By Glenn Harlan Reynolds

The Guarantee Clause (U.S. Const. art. IV, § 4) states: “The United States shall guarantee to every State in this Union a Republican Form of Government, and shall protect each of them against Invasion; and on Application of the Legislature, or of the Executive (when the Legislature cannot be convened) against domestic Violence.”

It has long been interpreted as requiring states to maintain governments based on majority rule through regular elections and popular sovereignty, while prohibiting monarchy, aristocracy, dictatorship, or permanent military rule (even if adopted by majority vote). It does not, however, prescribe specific details of election procedures, voting qualifications, or structures like primaries or redistricting. Presumptively, however, votes must be counted honestly to qualify as republican government.

Supreme Court precedent (starting with Luther v. Borden, 48 U.S. (7 How.) 1 (1849)) has generally treated Guarantee Clause claims as nonjusticiable political questions committed to the political branches (Congress and the President), not the courts. This view was reinforced in cases like Pacific States Telephone & Telegraph Co. v. Oregon (1912) and Colegrove v. Green (1946).

Enforcement historically occurred through Congress (e.g., Reconstruction-era legislation and seating/exclusion of representatives) or presidential action in crises.

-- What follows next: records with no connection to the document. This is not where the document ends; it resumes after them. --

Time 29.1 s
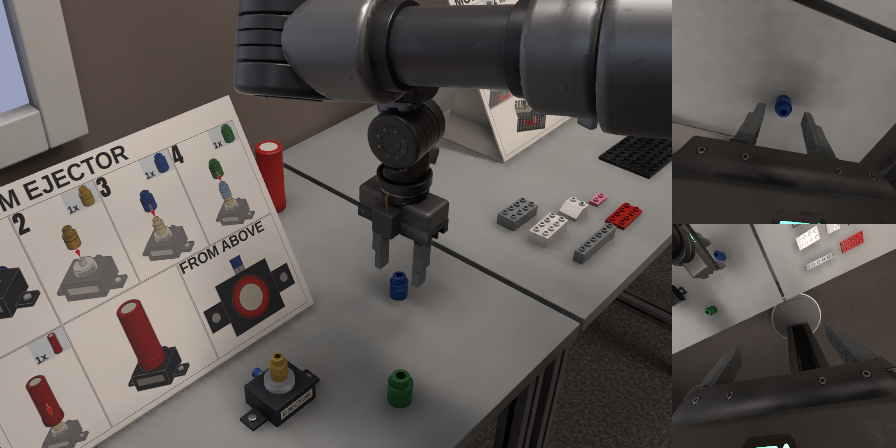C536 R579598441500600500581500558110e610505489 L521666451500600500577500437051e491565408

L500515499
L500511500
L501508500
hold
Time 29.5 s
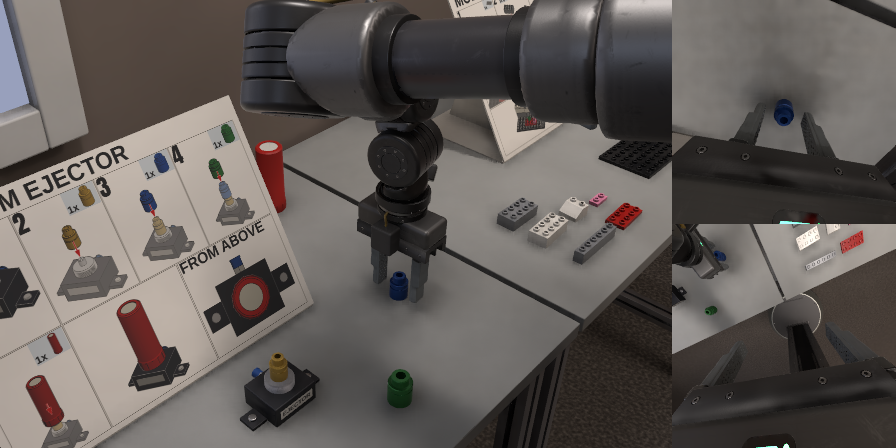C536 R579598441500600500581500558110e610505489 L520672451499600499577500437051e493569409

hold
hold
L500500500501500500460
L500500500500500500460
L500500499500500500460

The Constitution simply says that “the United States” shall guarantee states a republican form of government. It doesn’t say how, or what process is involved, or how the duty/authority is allocated within the United States government. Many people will argue that the president should execute laws passed by Congress for this purpose, but it doesn’t say that. It says “the United States.” Plausibly, in acting to protect a republican form of government — as defined above — the President would be executing a policy laid out in the Constitution, and would not require policy from Congress to authorize his action. Congress could, under its “necessary and proper” power in Article 1 section 8, clause 18 “to make all Laws which shall be necessary and proper for carrying into Execution the foregoing Powers, and all other Powers vested by this Constitution in the Government of the United States, or in any Department or Officer thereof,” make rules for how the President could act in executing that power, but it need not do so, nor has it.

So if President Trump announces that we have uncovered massive electoral fraud — as he almost certainly will — and that he is dispatching huge numbers of federal election watchers to oversee voting and counting in areas where fraud has occurred, he would be acting directly under a power that the Constitution has vested in him. For a state to have a “republican form of government,” it must have meaningful elections, and elections that are rigged are not meaningful. Stopping them from being rigged would be protecting a republican form of government. Congress has passed other election laws, mostly for reasons of combating race discrimination, but those aren’t strictly applicable to these circumstances.

Will Trump do that? I have no insider information. But thinking about this today, I think it’s what I would do. One could even argue that widespread, decisive election fraud is itself effectively an insurrection, justifying action on that basis. (Probably the best argument against invoking the clause is that many in the press will — deliberately or out of actual ignorance — confuse the small-r “republican form of government” with the Republican Party because of course.)

The extent of presidential authority here is largely uncharted ground, as is the Guarantee Clause itself to a large degree. Courts have, as noted above, held it non-justiciable, meaning that all decisions are left to the political branches, Congress and the President. Trump’s timing is probably calculated to allow the usual frivolous lower court injunctions that seem to be aimed at anything he does to be overturned before the midterms; he might also simply ignore such injunctions, as an obvious judicial overstep in an area that courts have stayed out of since Luther v. Borden.

As in everything on this subject, he will have plausible arguments and there’s no such thing as a clearly winning argument either way, due to lack of precedent.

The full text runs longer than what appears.